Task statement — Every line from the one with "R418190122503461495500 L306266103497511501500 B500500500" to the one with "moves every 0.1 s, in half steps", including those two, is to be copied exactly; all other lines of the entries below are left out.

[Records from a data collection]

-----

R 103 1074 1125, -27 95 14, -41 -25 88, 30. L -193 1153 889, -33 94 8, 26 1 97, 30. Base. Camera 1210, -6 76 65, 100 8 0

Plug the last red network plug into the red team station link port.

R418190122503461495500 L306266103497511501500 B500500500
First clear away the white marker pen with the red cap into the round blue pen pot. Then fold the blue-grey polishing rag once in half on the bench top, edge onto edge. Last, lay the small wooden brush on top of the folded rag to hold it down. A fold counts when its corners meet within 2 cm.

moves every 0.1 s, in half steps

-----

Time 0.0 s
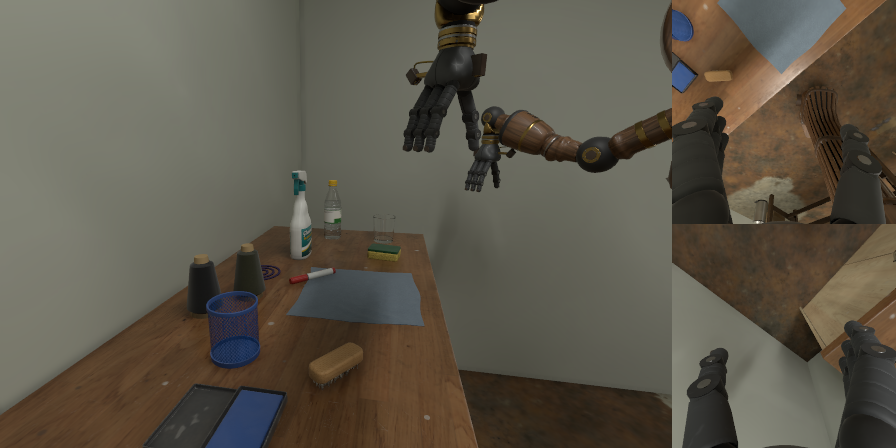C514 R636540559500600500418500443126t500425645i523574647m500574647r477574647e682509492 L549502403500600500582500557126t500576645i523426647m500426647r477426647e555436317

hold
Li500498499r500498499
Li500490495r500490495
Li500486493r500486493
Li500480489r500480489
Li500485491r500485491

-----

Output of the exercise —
R418190122503461495500 L306266103497511501500 B500500500
First clear away the white marker pen with the red cap into the round blue pen pot. Then fold the blue-grey polishing rag once in half on the bench top, edge onto edge. Last, lay the small wooden brush on top of the folded rag to hold it down. A fold counts when its corners meet within 2 cm.

moves every 0.1 s, in half steps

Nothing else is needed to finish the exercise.